Statistics of data collection and model refinement
| Native ANK repeats/AS | SeMet-ANK repeats/AS | R1-9/Nav1.2_ABD-C | |
|---|---|---|---|
| Data collection | |||
| Space group | R32 | R32 | P4222 |
| Cell dimensions | |||
| a, b, c (Å) | 179.9, 179.9, 304.5 | 179.7, 179.7, 304.9 | 102.3, 102.3, 106.0 |
| α, β, γ (°) | 90, 90, 120 | 90, 90, 120 | 90, 90, 90 |
| Resolution range (Å) | 50–4.0 (4.07–4.0) | 50–3.5 (3.56–3.5) | 50–2.5 (2.54–2.5) |
| Rmerge (%)* | 8.7 (45.8) | 12.1 (78.3) | 7.7 (74.8) |
| I/σI | 17.1 (3.4) | 22.5 (2.2) | 29.8 (3.5) |
| Completeness (%) | 98.9 (99.3) | 96.0 (97.2) | 99.4 (100) |
| Redundancy | 4.3 (4.4) | 10.2 (9.0) | 9.5 (9.7) |
| Structure refinement | |||
| Resolution (Å) | 50–3.5 (3.62–3.5) | 50–2.5 (2.64–2.5) | |
| Rcryst/Rfree (%)† | 22.0 (35.0)/25.3 (36.6) | 18.8 (22.7)/23.8 (24.5) | |
| r.m.s.d. bonds (Å)/angles (°) | 0.013/1.5 | 0.015/1.5 | |
| Average B factor | 113.5 | 63.5 | |
| No. of atoms | |||
| Protein atoms | 6260 | 2243 | |
| Water molecules | 0 | 74 | |
| Other molecules | 45 | 57 | |
| Ramachandran plot‡ | |||
| Favored regions (%) | 94.7 | 97.7 | |
| Allowed regions (%) | 5.2 | 2.3 | |
| Outliers (%) | 0.1 | 0.0 | |
*
Rmerge = Σ|Ii − Im|/ΣIi, where Ii is the intensity of the measured reflection and Im is the mean intensity of all symmetry related reflections.
†
Rcryst = Σ||Fobs| − |Fcalc||/Σ|Fobs|, where Fobs and Fcalc are observed and calculated structure factors, respectively.
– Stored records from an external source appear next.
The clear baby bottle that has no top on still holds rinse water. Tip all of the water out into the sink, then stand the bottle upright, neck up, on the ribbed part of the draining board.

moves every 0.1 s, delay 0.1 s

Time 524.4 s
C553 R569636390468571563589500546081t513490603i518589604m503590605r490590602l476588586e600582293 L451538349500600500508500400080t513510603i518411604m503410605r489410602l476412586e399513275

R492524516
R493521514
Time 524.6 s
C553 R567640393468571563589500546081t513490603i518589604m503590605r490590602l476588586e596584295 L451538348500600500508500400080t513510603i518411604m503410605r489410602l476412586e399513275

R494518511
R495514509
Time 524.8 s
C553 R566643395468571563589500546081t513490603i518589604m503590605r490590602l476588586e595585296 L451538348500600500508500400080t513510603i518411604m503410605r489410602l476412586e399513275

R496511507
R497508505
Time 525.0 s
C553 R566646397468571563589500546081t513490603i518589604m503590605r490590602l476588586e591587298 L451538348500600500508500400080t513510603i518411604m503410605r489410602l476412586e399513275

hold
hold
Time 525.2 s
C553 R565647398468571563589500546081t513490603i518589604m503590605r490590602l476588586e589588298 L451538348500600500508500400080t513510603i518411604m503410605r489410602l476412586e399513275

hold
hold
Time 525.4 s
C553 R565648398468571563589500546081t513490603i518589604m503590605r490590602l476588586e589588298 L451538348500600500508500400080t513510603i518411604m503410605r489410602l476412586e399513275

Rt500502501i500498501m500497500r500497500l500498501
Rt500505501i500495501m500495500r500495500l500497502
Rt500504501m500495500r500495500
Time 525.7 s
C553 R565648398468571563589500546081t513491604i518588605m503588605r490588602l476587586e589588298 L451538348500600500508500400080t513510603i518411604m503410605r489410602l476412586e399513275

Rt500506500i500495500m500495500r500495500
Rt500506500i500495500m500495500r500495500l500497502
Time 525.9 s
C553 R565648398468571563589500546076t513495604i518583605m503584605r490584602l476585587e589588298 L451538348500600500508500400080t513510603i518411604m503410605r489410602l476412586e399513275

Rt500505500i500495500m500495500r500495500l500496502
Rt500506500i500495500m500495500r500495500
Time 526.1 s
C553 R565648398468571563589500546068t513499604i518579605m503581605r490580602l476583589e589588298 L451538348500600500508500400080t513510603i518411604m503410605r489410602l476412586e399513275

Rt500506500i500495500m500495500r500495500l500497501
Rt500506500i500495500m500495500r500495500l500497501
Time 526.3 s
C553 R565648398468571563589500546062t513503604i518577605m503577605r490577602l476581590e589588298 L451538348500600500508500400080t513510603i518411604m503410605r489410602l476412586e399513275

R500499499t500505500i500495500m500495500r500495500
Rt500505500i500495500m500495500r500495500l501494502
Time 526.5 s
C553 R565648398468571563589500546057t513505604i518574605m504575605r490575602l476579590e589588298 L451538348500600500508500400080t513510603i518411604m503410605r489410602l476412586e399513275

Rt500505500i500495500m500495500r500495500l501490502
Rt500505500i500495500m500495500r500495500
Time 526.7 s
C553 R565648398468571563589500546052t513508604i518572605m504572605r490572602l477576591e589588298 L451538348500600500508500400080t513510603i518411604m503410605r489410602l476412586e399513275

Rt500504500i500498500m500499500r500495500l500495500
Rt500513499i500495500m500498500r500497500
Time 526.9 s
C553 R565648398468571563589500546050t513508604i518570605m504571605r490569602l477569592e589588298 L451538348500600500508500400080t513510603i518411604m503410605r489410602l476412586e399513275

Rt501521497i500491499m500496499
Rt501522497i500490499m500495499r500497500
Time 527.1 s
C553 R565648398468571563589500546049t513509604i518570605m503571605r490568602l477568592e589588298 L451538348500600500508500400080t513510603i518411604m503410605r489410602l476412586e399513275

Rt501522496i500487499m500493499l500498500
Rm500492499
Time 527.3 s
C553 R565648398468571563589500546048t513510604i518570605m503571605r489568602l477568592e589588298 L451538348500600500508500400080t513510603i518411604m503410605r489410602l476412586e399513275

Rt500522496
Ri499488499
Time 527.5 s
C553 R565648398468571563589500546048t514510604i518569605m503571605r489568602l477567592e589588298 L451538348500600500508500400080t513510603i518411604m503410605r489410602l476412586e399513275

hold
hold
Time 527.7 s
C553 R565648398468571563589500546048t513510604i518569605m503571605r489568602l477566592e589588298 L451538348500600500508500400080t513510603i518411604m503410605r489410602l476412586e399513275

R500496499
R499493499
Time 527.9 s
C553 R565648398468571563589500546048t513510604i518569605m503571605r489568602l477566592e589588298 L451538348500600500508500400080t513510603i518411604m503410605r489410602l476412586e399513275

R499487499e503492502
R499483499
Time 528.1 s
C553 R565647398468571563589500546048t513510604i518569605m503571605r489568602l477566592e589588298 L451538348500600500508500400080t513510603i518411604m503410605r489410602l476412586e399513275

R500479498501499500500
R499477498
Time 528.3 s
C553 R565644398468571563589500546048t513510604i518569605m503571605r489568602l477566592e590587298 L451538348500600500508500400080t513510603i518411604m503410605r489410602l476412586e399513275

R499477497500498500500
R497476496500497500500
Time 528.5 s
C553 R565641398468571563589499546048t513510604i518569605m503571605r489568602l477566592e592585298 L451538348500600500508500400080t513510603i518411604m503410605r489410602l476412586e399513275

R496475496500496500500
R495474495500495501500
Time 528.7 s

Rfree = ΣT||Fobs| − |Fcalc||/ΣT|Fobs|, where T is a test data set of about 5% of the total reflections randomly chosen and set aside prior to refinement.
‡
Defined by MolProbity.
Numbers in parentheses represent the value for the highest resolution shell.